Buhari has been funneling billions in COVID-19 palliatives to his people who do not believe there is something called COVID-19. The truth is that these people need knowledge and understanding more than they need Buhari and his largesse in this season. They should be close to people of knowledge in the North who know the implications of their people’s attitude to this scourge. There are online reports of unexplained deaths, especially in Kano which may soon overtake Lagos in this COVID-19 tragic race. A worried Kano resident sent an SOS to a friend on Friday on the deathly denials still with his people: “Before the corona lockdown, people had disobeyed previous restrictions imposed by the government. Ban on entry into the state was disobeyed by indigenes of Kano. They came from index places like Lagos and Abuja and refused testing and isolation. Those returning from abroad refused to isolate themselves. Kano people don’t want to know what is social distancing. The Almajiri ban has been resisted and the system has continued unchecked.”

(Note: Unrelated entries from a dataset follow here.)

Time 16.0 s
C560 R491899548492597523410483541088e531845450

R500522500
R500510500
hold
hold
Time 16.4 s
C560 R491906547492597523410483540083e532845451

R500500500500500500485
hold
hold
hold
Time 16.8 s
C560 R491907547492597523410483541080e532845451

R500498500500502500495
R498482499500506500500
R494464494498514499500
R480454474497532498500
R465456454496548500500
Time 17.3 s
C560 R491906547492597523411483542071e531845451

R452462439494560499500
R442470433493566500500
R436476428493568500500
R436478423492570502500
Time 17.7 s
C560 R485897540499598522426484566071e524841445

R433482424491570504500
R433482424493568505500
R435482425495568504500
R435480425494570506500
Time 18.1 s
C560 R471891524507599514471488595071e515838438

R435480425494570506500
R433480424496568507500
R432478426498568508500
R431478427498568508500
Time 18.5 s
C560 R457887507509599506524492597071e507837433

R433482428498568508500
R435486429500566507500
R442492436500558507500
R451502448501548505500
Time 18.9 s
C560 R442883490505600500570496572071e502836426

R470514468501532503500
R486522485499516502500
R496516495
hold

I do not live in the North and, as such, cannot confirm the claims made by the person above. But you also heard northern governors announcing last week that they could not lock down the North because their people must go out to farm. I did not hear them give the assurance that they had found a cure or treatment for COVID-19 beyond the globally recommended social and physical distancing with lockdowns as a decisive component. They clearly have no idea – or are in denial – of the enormous threat this scourge poses to their region, farmers and their farms. Or is it that they fear the political backlash of a lockdown from a region with ingrained street rebellion against all laws?

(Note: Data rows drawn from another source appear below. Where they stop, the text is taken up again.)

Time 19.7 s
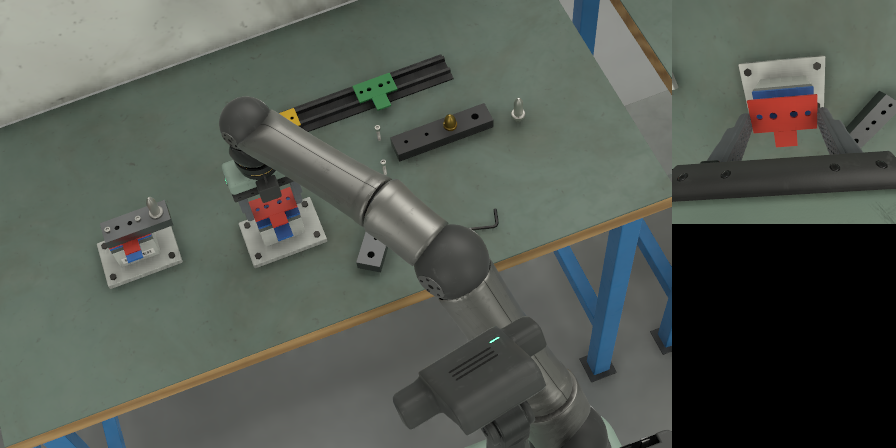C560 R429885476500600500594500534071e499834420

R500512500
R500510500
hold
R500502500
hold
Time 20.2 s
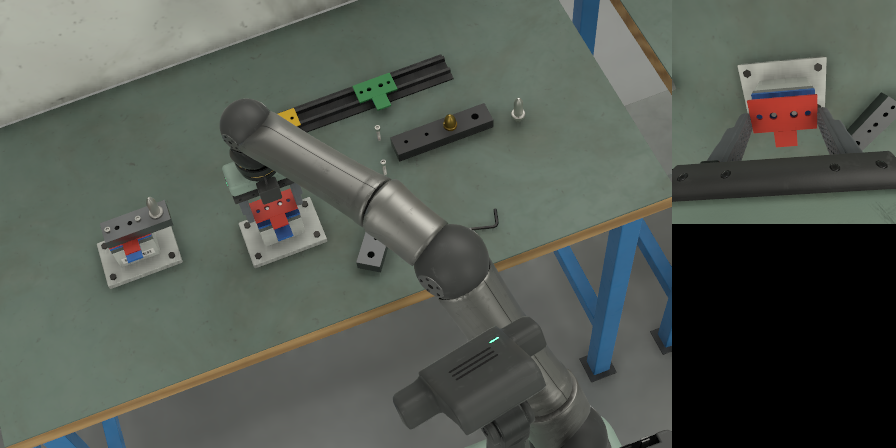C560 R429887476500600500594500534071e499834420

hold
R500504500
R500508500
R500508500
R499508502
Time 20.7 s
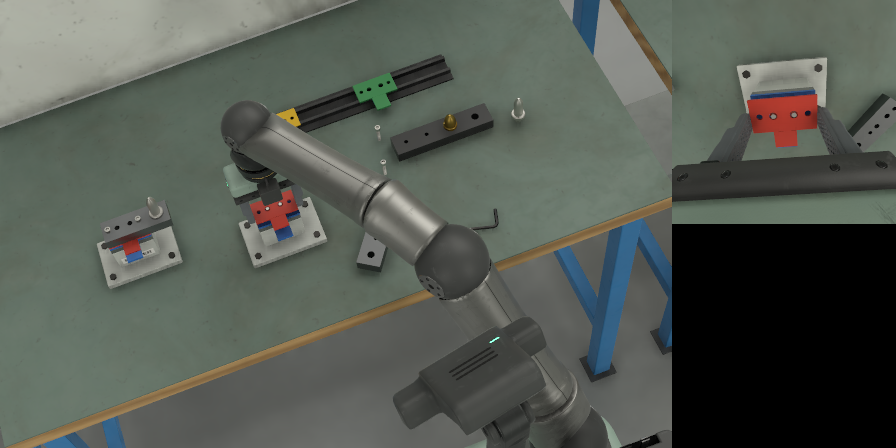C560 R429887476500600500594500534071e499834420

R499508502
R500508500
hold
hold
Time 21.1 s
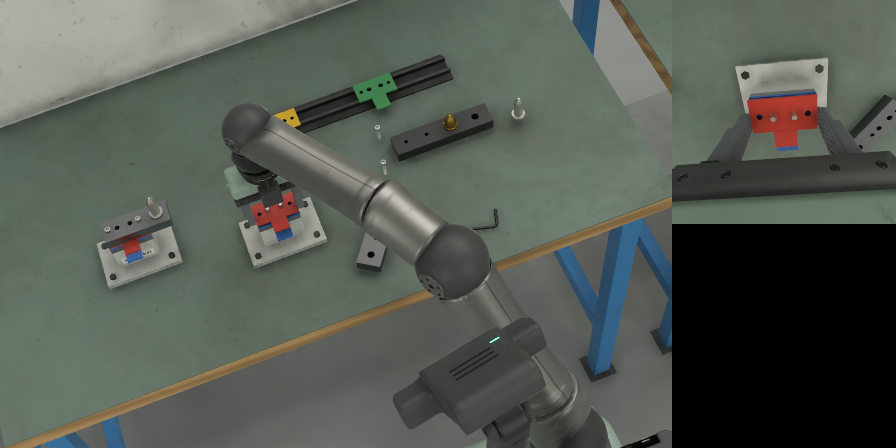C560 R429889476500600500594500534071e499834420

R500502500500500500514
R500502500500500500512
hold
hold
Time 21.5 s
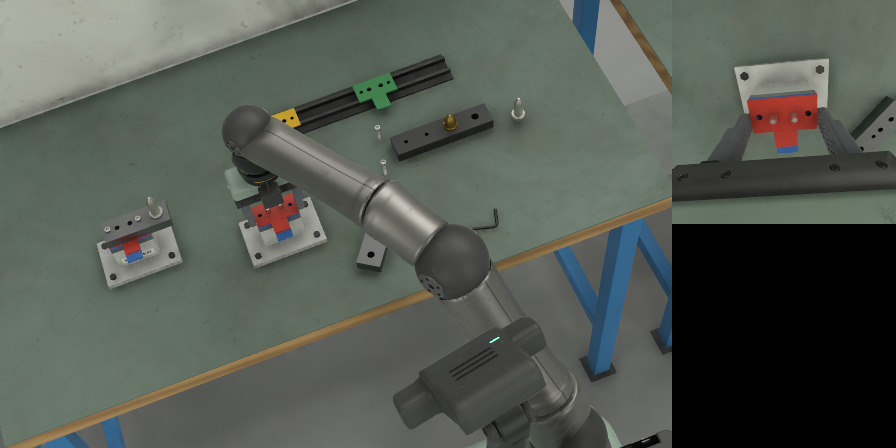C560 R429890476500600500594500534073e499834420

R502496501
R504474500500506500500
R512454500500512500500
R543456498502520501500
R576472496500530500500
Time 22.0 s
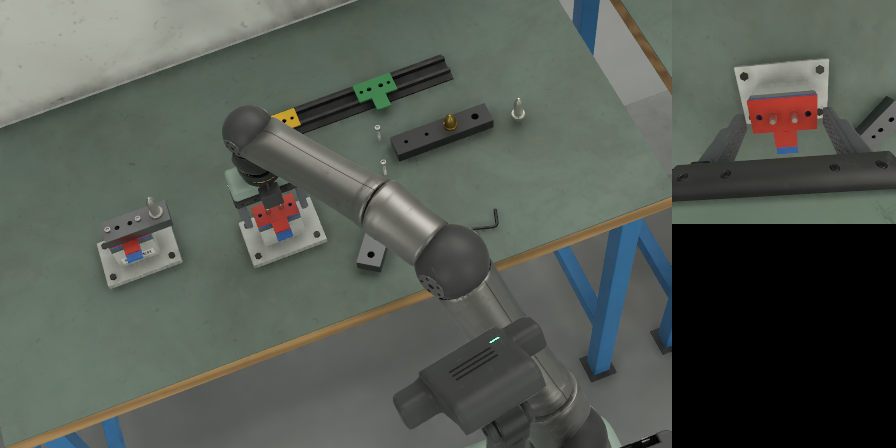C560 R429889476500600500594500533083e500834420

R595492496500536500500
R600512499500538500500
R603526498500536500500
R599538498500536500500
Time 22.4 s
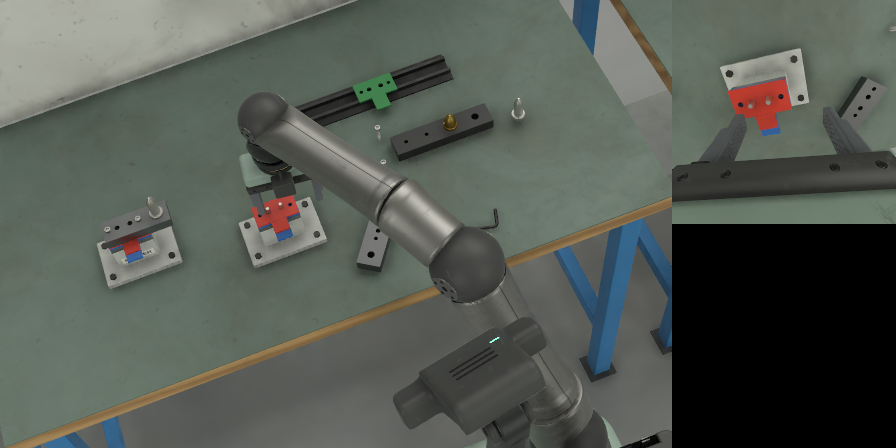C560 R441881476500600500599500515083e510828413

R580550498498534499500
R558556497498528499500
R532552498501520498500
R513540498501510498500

However, while we grapple with the fix-able laissez-faire attitude of the other parts of the country, we must all race to the rooftops, shout and prevent the North from becoming the COVID-19 version of ‘Typhoid Mary’ for the entire country. If the loud death of Abba Kyari would not be the shrill bell the North needs to make it think well and face where the world faces, it means nothing else will. But before we all get dragged to that point of no return, we must be seen to have fought a good fight of collective survival.